Pode parecer exagerado, mas começa a ser difícil viver sem dar de caras com algo que tenha sido produzido por uma máquina. O TikTok já sabe o que me apetece ver antes, sequer, de eu saber o que me apetece ver. O Instagram produz uma selecção das páginas que sigo conforme as pessoas e os interesses com que costumo interagir. E agora até os textos, as músicas, os roteiros de viagem e os planos de treino podem ser feitos por um “assistente virtual”, acabámos de entrar numa dependência camuflada de ajuda.
Confesso que apesar de me assustar também acabo por recorrer à Inteligência Artificial.
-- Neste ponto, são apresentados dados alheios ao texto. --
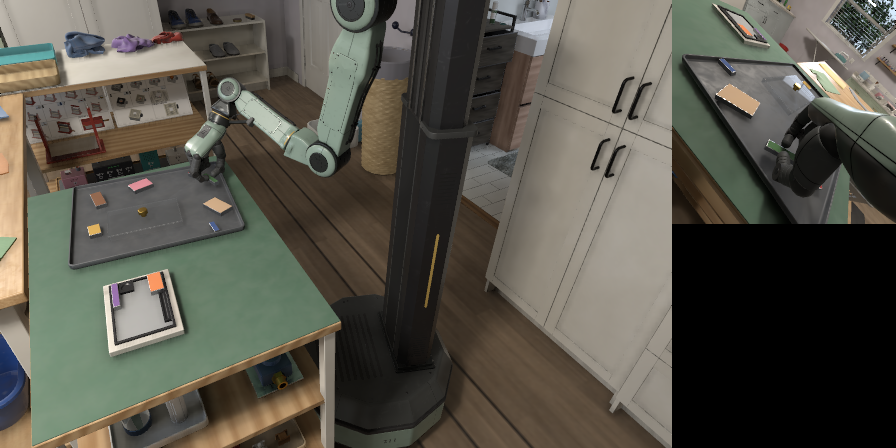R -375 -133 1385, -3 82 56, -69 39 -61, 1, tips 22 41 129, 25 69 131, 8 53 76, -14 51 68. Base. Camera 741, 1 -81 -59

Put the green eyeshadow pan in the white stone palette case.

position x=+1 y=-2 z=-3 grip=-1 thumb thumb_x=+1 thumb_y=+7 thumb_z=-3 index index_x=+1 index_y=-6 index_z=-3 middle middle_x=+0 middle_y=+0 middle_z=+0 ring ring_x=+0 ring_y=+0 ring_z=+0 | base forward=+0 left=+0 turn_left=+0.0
Quando o mundo te dá uma ferramenta que responde em segundos, não vais complicar e pesquisar nos infindáveis websites, e já nem falo de livros, nem de perder meia hora a escrever um e-mail formal. Mas há dias em que me apanho a pensar: e se eu estiver a perder alguma coisa nisto tudo? E se o meu senso crítico estiver aos poucos a ser absorvido pelo uso deste facilitador?
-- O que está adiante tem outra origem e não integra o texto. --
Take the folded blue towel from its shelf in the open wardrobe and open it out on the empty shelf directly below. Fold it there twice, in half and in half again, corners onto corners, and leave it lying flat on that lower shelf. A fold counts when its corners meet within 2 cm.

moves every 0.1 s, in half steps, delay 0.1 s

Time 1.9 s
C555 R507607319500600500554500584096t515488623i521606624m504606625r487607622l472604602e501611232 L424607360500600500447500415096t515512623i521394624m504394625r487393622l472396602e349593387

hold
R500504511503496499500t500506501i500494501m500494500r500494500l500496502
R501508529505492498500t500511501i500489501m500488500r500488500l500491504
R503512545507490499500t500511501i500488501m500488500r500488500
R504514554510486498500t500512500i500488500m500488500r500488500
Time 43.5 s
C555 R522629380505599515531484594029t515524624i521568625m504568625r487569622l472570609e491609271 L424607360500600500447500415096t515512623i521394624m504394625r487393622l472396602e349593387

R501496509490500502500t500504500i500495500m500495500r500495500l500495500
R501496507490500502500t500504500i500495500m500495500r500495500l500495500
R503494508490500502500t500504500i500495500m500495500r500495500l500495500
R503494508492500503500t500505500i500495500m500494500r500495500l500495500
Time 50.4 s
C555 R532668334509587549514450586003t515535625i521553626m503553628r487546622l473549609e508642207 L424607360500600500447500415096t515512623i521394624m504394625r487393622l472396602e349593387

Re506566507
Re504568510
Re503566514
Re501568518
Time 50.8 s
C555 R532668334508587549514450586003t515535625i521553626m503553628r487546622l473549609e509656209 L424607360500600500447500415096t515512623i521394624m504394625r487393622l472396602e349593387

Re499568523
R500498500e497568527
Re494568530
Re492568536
Não é pavor de ficção científica. Não acho que as máquinas vão dominar o mundo ou roubar os nossos pensamentos. Mas às vezes parece que estamos a abdicar de sentir e explorar certas coisas com tempo. O branco da página, o tédio criativo, a dúvida entre duas palavras. Aquilo que antes fazia parte do processo, agora é só um obstáculo que queremos ultrapassar com uma resposta rápida.
E no meio disto onde é que fica o “eu”? O toque pessoal? A frase que só eu escreveria, a metáfora que só faz sentido para mim? Se tudo pode ser feito por alguém que não tem passado, nem medo, nem amor, então o que é que me torna diferente?
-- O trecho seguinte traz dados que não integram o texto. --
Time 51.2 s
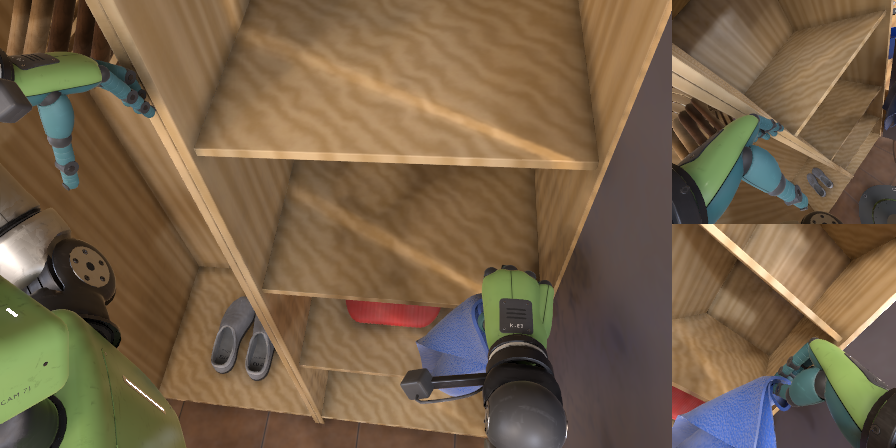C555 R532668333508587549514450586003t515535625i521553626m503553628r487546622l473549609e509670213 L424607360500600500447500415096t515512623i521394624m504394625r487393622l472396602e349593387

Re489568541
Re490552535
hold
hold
Não é um discurso contra a tecnologia. É só uma tentativa de resistir à ideia de que tudo tem de ser perfeito, rápido e optimizado. Há beleza nas coisas que nos saem tortas. Nos textos com vírgulas a mais (ou a menos), nas ideias que só surgem de uns três ou quatro debates. Há beleza na incerteza e na dúvida, e isso nenhuma máquina consegue ter.
Talvez a Inteligência Artificial nos ajude, e eu acredito que sim. Mas não devia substituir a nossa própria voz, o nosso sentimento e pensamento. Deve sim, ser mais uma ferramenta do que uma bengala. Porque, no fim do dia, ainda sou eu que tenho que escolher a roupa, responder às mensagens difíceis, decidir se vou ou não enviar aquele áudio com 3 minutos a divagar sobre a vida.
E há uma coisa que, por mais avançada que esteja, a IA ainda não sabe como é estar viva. Com todas as contradições, silêncios e mini colapsos. Isso, por agora, continua a ser só nosso. E ainda bem.
Por isso eu apoio que devemos sim recorrer a este auxílio que a evolução nos proporcionou, mas não devemos torná-lo na nossa identidade. Deve existir sempre uma barreira entre aquilo que nós somos e a influência da Inteligência Artificial na nossa concepção.